Lustre Block Device 6 VFS, LOV 5498 Lustre object lloop driver exports block device to userspace, bypassing filesystem. Code partly works and is part of 1.6.4+, but has correctness issues and potential performance problems. It needs to be ported to newer kernels.
Client PAGE_SIZE < server PAGE_SIZE 6 RPC, LNET 686 Support smaller page sizes on client than server. Applies to exotic server HW like PPC/ia64/SPARC.
Swap on Lustre 7 VFS, VM 5498 Depends on the Lustre block device. Has problems when working under memory pressure, which makes it mostly useless until those problems are fixed.
Directory readdir+ 7 VFS, MDS 17845 Bulk metadata readdir/stat interface to speed up "ls -l" operations. Send back requested inode attributes for all directory entries as part of the extended dirent data. Integrate with any proposed API for this on the client. Needs Large Readdir RPCs to be efficient over the wire, since more data will be returned for every entry.
OST Space Management (Basic) 7 HSM, MDS, LOV 13107 Simple migration capability - transparently migrate objects/files between OSTs (blocking application writes, or aborting migration during contention); evacuate OSTs and move file data to other OSTs; add new OST and balance data on it. The OST doesn't really need to understand this, only the MDS (for LOV EA rewrite) and client (LOV EA rewrite). The HSM project implements layout lock support and policy engine for automatic space management. An ioctl that allows transparently changing an MDS inode to point to the migrated object(s) instead of the original object(s) and then scheduling the old object(s) for destruction.

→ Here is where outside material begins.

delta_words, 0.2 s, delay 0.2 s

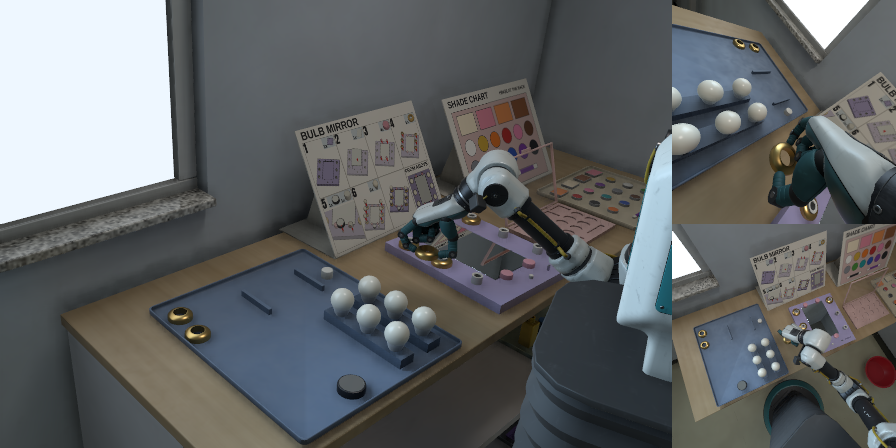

Small file IO aggregation 7 CLIO, OST 944 Small file IO aggregation (multi-object RPCs), most likely for writes first, and possibly later for reads in conjunction with statahead.
Version Based Recovery for delayed clients 8 recovery 10609 Complete VBR implementation to handle delayed client recovery/reconnection. Needed for disconnected network operation, better fault tolerance.
Client-side data encryption 9 VM, security 5286 Encrypt files and directories (or possibly just filenames) on the client before sending to the server. This avoids sending unencrypted data over the network, or ever having the data in plaintext on the server (in case of separate decryption from network, encryption on disk).
Ptlrpc layer rewrite 9 recovery, RPC 5286 Rewrite the Lustre RPC code to clean up the code and simplify RPC handling.
local object zero-copy IO 9 VFS, DLM, OST Efficient data IO between a client and a local OST object; optimization to support local clients. Likely implemented as a fast-path connection between the OSC and the local OFD/OSD. Read cache should be kept on the OSD instead of at the client VFS level, so that the cache can be shared among all users of this OST.